| HN Mirror

Y	Hacker News new \| ask \| show \| jobs

by confuseshrink 2172 days ago

Vectorization: I'm not an expert in this area so I can only tell you what I've personally found difficult in dealing with vectorization. Usually it all comes down to alignment and vector lanes. To utilize the vector instructions you basically have to paint your memory into separate (but interleaved) regions that can be mapped to distinct vector lanes efficiently. Everything is fine as long as no two elements from separate lanes have to be mixed in some way, as soon as your computation requires that you incur a heavy cost.

Dealing with these issues might require you to know the corners of the instruction set really well or some times the solution is outside of the instruction set and is related to how your data structure is laid out in memory leading you to AoS vs SoA analysis etc.

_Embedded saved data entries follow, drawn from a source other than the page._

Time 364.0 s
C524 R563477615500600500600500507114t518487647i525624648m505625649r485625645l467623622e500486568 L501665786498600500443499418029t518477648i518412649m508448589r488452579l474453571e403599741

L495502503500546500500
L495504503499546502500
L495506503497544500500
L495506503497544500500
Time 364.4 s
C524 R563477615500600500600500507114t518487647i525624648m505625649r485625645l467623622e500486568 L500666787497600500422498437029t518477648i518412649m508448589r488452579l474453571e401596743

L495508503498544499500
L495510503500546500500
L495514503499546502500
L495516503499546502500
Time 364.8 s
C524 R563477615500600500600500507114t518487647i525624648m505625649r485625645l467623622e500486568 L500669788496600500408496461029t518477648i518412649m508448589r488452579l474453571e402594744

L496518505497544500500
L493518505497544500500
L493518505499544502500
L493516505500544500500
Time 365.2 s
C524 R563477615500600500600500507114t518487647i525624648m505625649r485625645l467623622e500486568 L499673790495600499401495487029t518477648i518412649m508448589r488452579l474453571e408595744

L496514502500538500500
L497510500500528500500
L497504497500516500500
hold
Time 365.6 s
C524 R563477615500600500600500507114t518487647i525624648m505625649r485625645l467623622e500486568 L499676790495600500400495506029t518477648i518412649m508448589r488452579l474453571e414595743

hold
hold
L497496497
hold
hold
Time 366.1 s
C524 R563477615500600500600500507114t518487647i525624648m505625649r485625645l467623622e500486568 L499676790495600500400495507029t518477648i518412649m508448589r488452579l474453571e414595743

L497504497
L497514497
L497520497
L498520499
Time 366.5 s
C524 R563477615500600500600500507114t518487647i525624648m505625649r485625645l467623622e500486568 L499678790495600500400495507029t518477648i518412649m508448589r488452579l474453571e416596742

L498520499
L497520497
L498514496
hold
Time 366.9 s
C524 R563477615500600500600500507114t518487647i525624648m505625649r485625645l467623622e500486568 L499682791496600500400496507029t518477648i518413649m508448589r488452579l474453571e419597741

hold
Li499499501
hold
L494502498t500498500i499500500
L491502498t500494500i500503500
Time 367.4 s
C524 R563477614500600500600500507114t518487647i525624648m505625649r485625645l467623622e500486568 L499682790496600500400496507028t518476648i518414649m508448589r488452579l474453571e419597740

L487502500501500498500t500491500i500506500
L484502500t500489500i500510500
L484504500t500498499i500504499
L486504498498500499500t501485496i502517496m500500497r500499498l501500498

Compilers and vectorization: Based on reading a lot of assembly output I think what compilers usually struggle with are assumptions that the human programmer know hold for a given piece of code, but the compiler has no right to make. Some of this is basic alignment, gcc and clang have intrinsics for these. Some times it's related to the memory model of the programming language disallowing a load or a store at specific points.

GPGPU programmability: GPUs being easy to program is something I take with a grain of salt, yes it's easy to get up and running with CUDA. Making an _efficient_ CUDA program however is easily as challenging if not more than writing an efficient AVX program.